I know this post is old but people do searches and often use this stuff as reference.

Let's keep it simple. Let's have a model of individual probability of defaulting on a mortgage as our Y. Now lets run level GDP on it. Lets say your data is 2002-2017, quarterly. You have millions of observations that at time T all share the same econ variables. I pick this time frame for a good reason.

What will you get as a relationship? Oh man, you will find that shazaam, lower GDP is correlated with higher defaults. Looks good right?

But now lets forecast this out, say 50 years (for the fun of it). Take the expected GDP at historical growth rate, say 2%, and extrapolate GDP. Now run the forecast. What do you find? Shazaam, like magic the probability of default will trend towards 0%.

You would get the opposite if you picked total number of unemployed (not rate). You will find that shazaam, forecast it out in the future and the probability of default trends to 100%.

Both are ridiculous. And here is the kicker. If you did a stationary test on some of these time frames you would find that they are stationary. The reason is you can dice a non stationary series into stationary parts. Particularly because Real GDP increased, decreased, and increased in the time period.

Yes, your in sample fit will look good. But your forecasts will be meaningless.

I see this frequently in risk metric modeling.

You are clearly fine from a theoretical perspective. It is a mistaken understanding of non-stationary series that they have changing means. They have no mean. The sample average is a random number because it converges to no point and so appears to change. This is also no problem for logit or probit.

Statistical models are mappings and there is no reason one cannot wrap an unbound series into a bounded series. For example, the real number line is normally thought of as having no length at all, but wrap it around a circle with the south pole being 0 and the north pole being $\infty$ and for a unit circle, the entire number line now has length $\pi$.

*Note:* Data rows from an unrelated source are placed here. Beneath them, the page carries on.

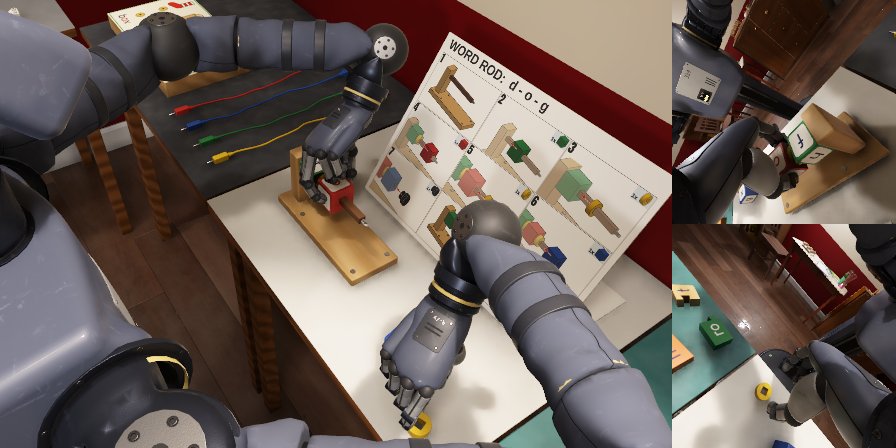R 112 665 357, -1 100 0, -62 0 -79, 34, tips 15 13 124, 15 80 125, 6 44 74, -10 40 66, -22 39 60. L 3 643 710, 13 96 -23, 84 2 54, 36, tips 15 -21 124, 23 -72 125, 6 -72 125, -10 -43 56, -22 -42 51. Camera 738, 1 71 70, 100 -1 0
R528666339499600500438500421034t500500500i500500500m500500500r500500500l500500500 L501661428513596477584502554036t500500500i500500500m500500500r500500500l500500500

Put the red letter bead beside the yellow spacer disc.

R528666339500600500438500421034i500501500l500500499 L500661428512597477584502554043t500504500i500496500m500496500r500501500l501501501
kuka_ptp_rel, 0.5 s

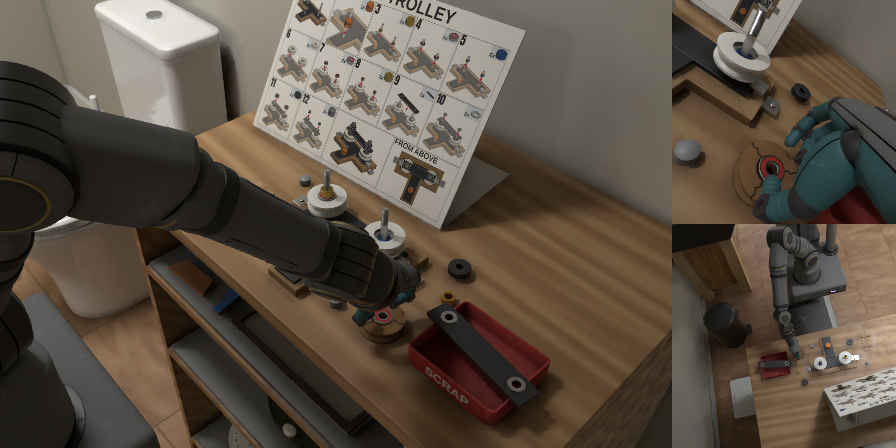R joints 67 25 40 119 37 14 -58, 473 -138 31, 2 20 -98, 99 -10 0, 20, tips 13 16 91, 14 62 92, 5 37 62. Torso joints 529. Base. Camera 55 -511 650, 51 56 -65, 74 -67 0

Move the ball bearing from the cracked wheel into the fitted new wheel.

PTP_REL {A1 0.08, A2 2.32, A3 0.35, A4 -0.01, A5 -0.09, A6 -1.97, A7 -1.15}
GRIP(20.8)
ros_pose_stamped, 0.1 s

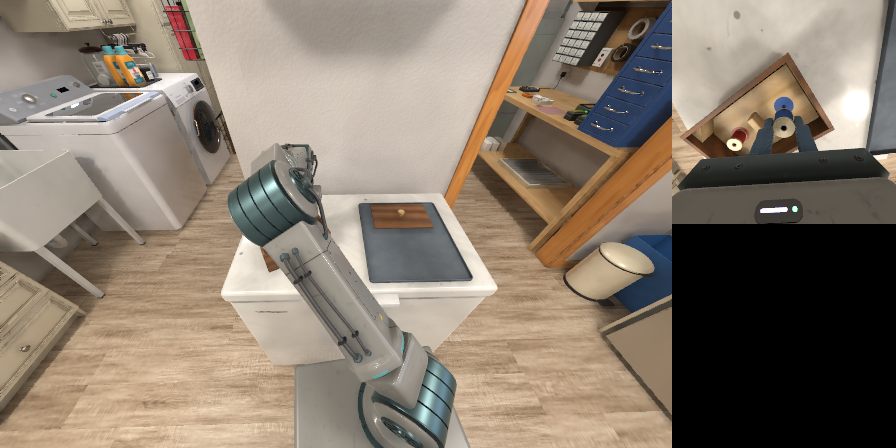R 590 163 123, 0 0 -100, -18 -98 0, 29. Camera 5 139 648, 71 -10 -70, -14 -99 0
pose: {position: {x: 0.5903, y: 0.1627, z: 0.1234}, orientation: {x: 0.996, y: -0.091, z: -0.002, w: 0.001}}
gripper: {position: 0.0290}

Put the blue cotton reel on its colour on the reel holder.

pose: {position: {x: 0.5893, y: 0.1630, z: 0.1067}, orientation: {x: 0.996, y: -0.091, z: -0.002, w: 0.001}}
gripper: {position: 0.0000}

By mapping a non-stationary series to a well bounded set, you have created a well bounded problem as the ultimate solution has to map to the interval [0,1].

All accounting ratios must lack a variance and all financial returns must lack a variance. See the paper at https://papers.ssrn.com/sol3/papers.cfm?abstract_id=2828744

You do not need to intrinsically worry about robust errors. It is a misunderstanding of non-stationary series that they are heteroskedastic. They are not; they are askedastic because they have no mean to form a variance about in the first place, so it is again a random number. The error terms structure has more to do with the model that maps than the lack of stationarity.

Where you could face a problem is with the concept of covariance. The distribution of equity returns is from a distribution that lacks a covariance matrix. It isn't that stocks cannot comove, but they cannot covary. The same thing is true for economies. It is a more complex concept than covariance which is a simple relationship. You will want to read the paper above and think through your model relationships carefully.